It is November, and in my part of the world the days are getting shorter. There is fog in the air every morning now, and only sometimes the sun manages to fight its way through.
Most birds have flown south, to warmer places. Here, the last leaves are falling, and first frosts make us realize that summer is gone without a trace and winter is beginning - the cold and the dark.
I was born in November, and when I was little, my father used to say: "It wasn't a stork that brought you as a baby, but a crow." And even though I never really believed in the stork story, that sentence always made me feel slightly doubtful about my background.

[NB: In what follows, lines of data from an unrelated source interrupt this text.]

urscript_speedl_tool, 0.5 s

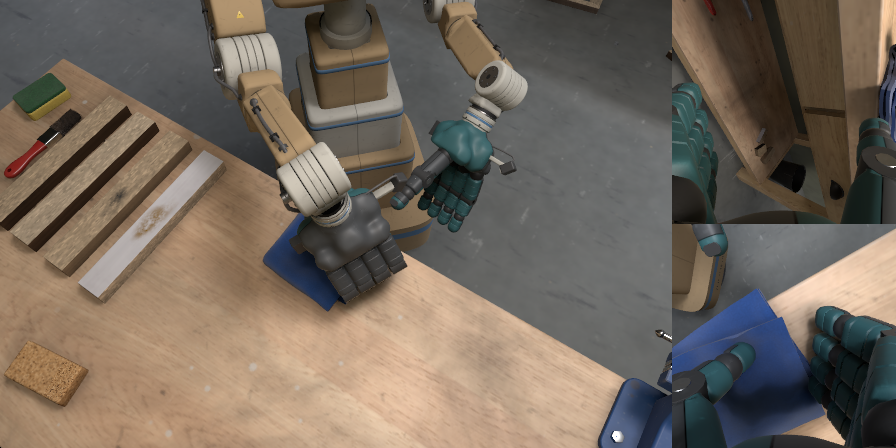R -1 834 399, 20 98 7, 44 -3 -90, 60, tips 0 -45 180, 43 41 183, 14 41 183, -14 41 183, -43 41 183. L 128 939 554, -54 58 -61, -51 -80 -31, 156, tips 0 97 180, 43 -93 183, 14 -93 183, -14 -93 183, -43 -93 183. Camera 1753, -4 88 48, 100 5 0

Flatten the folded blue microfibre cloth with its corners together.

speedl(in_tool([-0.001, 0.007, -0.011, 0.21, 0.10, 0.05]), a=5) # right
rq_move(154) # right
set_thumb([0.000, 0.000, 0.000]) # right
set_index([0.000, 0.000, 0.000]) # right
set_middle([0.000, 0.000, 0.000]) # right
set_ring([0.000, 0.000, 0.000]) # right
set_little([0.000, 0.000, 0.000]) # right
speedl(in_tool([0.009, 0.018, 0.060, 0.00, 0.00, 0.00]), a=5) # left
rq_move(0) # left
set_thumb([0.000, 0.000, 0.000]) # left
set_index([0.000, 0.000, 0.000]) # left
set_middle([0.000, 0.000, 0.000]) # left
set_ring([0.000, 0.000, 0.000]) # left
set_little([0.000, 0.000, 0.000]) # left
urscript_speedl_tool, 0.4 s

Then my birthday would be planned, and I envied my classmates and friends who could celebrate their birthdays in summer, when we could play in some garden and have some ice-cream in the sun. An indoor children's party in foggy November just isn't the same thing, even with ice-cream (which made stains on clothes and on the carpet anyway and wasn't very popular with mothers).

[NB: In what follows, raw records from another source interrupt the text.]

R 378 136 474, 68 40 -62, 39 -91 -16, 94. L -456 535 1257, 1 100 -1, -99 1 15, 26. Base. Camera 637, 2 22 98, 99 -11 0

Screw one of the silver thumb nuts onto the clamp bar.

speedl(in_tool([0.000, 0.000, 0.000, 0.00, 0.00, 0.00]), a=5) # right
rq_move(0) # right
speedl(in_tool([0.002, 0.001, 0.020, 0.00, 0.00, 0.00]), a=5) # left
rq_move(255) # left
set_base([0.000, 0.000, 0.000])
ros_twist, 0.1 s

These days I am grown-up, and birthdays are no longer something to look forward to; year after year they are becoming more of a thing to endure, or even to dread; a thing that makes a depressing November even more gray.
The week after next I'll be older once again. And oh man, am I depressed.
I wish I could follow the birds to warmer and sunnier places, with cheerful people and happy sounds. Today I only heard the occasional croaking of a crow outside of my window - and it made me feel as if the d**ed animal would be cackling cynically at my self-pity.